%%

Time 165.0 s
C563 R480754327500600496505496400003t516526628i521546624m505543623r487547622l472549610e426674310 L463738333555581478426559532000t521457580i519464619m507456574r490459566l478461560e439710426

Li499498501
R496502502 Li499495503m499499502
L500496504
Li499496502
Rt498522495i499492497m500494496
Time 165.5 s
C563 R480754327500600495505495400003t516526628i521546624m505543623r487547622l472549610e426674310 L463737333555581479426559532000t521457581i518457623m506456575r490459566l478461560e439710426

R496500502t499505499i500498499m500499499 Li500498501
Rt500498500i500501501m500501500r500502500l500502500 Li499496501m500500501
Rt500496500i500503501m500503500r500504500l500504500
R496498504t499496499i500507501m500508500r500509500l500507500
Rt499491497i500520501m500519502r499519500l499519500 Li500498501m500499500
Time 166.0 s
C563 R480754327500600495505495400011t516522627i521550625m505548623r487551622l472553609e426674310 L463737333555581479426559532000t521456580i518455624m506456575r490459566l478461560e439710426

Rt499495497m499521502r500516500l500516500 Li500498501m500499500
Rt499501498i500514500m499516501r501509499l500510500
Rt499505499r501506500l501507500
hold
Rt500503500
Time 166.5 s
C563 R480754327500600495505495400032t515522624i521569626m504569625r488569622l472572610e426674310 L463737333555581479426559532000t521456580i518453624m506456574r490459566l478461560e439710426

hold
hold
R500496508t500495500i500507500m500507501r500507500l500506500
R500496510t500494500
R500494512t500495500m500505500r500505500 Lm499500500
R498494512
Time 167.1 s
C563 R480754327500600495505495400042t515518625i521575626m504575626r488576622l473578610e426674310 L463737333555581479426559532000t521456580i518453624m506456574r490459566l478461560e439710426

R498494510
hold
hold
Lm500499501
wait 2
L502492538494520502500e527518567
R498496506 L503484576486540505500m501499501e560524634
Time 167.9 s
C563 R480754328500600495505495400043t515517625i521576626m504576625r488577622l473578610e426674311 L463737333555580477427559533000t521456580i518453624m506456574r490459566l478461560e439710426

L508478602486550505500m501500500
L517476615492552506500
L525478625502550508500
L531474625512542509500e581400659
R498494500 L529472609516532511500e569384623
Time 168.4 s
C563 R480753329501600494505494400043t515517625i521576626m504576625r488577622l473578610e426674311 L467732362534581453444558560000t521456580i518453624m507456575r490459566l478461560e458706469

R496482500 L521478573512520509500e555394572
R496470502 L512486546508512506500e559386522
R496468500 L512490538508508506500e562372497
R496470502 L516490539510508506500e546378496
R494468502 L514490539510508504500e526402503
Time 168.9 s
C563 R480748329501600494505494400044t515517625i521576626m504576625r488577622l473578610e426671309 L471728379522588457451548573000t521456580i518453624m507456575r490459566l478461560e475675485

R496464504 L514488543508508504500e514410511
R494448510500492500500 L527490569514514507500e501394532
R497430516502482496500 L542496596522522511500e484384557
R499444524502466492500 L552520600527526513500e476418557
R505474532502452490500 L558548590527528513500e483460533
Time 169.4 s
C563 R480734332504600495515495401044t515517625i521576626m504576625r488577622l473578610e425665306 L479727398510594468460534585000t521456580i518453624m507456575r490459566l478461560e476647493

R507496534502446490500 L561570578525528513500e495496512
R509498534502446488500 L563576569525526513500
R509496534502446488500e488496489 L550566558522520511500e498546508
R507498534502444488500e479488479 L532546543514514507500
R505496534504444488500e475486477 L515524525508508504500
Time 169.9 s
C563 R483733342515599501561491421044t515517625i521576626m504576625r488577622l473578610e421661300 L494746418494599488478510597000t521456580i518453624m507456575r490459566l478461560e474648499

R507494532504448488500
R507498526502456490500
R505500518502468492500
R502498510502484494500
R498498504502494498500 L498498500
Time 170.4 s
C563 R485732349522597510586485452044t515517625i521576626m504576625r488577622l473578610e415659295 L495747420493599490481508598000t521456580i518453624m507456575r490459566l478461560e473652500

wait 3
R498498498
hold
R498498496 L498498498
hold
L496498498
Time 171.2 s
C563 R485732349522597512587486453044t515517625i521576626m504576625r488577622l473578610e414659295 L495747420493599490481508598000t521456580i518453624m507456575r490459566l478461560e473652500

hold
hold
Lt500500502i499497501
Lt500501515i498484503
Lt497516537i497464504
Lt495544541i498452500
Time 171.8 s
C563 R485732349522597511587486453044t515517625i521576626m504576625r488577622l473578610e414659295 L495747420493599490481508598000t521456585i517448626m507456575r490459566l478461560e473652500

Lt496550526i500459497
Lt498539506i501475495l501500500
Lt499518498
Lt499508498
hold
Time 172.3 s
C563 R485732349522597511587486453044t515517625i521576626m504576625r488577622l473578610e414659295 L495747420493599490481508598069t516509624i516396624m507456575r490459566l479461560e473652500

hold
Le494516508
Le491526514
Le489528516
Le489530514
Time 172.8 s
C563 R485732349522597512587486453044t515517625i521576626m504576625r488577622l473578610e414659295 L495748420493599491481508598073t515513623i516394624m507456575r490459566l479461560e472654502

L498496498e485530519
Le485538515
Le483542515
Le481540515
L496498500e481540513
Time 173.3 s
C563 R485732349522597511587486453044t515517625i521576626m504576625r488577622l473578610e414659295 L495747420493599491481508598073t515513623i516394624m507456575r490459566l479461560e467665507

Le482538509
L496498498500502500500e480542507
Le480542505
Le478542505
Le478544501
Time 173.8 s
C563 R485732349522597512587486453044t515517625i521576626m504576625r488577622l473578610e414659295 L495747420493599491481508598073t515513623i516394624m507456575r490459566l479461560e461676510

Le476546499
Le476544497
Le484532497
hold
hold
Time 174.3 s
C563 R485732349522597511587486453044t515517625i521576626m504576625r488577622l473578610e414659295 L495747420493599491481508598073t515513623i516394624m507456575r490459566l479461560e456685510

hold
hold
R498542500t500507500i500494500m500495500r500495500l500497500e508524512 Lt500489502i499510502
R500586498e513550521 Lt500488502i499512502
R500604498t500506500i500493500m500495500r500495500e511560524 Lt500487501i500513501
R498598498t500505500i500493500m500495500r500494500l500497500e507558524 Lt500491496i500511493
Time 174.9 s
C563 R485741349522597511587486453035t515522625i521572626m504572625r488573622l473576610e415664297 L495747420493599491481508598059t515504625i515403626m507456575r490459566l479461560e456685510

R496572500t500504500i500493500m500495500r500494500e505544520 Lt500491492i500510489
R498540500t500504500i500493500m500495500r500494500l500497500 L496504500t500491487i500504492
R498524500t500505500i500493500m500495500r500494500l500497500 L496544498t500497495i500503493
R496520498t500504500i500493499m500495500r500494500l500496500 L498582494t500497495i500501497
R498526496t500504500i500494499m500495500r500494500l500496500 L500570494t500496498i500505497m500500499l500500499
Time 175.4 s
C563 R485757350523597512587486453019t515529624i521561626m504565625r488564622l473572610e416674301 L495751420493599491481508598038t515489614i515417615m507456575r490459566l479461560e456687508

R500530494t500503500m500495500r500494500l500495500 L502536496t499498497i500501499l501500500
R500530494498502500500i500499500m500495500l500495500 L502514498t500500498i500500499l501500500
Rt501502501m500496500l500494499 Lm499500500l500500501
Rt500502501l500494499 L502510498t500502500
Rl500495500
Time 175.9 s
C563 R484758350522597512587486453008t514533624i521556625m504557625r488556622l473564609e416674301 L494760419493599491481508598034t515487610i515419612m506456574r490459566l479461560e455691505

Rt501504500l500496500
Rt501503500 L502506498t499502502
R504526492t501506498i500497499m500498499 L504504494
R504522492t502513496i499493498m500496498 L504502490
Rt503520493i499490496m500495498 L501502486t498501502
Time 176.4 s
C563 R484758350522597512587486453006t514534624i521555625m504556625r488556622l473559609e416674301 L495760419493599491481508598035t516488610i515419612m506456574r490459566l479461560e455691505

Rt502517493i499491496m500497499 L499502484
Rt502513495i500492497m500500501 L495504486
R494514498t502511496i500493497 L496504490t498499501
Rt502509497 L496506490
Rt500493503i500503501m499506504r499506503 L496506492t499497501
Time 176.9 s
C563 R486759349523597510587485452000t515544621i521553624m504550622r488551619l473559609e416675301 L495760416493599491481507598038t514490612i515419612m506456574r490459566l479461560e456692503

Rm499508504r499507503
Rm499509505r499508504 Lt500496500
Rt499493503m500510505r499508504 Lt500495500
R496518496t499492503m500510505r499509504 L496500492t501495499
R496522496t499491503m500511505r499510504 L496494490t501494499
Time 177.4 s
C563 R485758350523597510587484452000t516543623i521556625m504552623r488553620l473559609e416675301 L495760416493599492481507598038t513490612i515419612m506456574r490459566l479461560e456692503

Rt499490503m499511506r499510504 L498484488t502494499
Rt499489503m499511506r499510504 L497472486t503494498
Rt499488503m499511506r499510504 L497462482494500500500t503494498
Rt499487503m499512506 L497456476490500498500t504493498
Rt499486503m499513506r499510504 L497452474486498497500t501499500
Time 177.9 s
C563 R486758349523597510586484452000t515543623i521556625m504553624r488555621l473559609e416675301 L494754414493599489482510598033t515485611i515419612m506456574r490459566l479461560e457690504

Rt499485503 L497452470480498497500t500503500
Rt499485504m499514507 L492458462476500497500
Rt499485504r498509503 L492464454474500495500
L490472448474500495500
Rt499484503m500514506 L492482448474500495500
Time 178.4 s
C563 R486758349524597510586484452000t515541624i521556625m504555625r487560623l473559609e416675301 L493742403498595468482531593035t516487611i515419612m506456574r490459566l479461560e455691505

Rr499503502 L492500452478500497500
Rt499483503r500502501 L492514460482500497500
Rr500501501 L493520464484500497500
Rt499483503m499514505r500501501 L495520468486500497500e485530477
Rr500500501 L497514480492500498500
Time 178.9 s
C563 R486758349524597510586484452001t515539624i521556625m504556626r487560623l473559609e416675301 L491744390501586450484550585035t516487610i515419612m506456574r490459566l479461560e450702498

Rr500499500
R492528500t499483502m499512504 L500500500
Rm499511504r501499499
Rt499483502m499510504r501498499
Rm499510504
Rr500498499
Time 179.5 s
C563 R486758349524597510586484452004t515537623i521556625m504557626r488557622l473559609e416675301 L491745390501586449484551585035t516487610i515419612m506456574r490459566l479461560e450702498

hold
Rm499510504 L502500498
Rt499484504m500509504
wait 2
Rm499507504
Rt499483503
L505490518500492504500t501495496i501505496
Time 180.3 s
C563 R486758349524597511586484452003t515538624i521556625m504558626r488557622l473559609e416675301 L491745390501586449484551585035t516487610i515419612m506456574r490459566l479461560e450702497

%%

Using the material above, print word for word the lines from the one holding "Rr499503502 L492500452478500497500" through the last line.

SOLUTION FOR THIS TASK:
Rr499503502 L492500452478500497500
Rt499483503r500502501 L492514460482500497500
Rr500501501 L493520464484500497500
Rt499483503m499514505r500501501 L495520468486500497500e485530477
Rr500500501 L497514480492500498500
Time 178.9 s
C563 R486758349524597510586484452001t515539624i521556625m504556626r487560623l473559609e416675301 L491744390501586450484550585035t516487610i515419612m506456574r490459566l479461560e450702498

Rr500499500
R492528500t499483502m499512504 L500500500
Rm499511504r501499499
Rt499483502m499510504r501498499
Rm499510504
Rr500498499
Time 179.5 s
C563 R486758349524597510586484452004t515537623i521556625m504557626r488557622l473559609e416675301 L491745390501586449484551585035t516487610i515419612m506456574r490459566l479461560e450702498

hold
Rm499510504 L502500498
Rt499484504m500509504
wait 2
Rm499507504
Rt499483503
L505490518500492504500t501495496i501505496
Time 180.3 s
C563 R486758349524597511586484452003t515538624i521556625m504558626r488557622l473559609e416675301 L491745390501586449484551585035t516487610i515419612m506456574r490459566l479461560e450702497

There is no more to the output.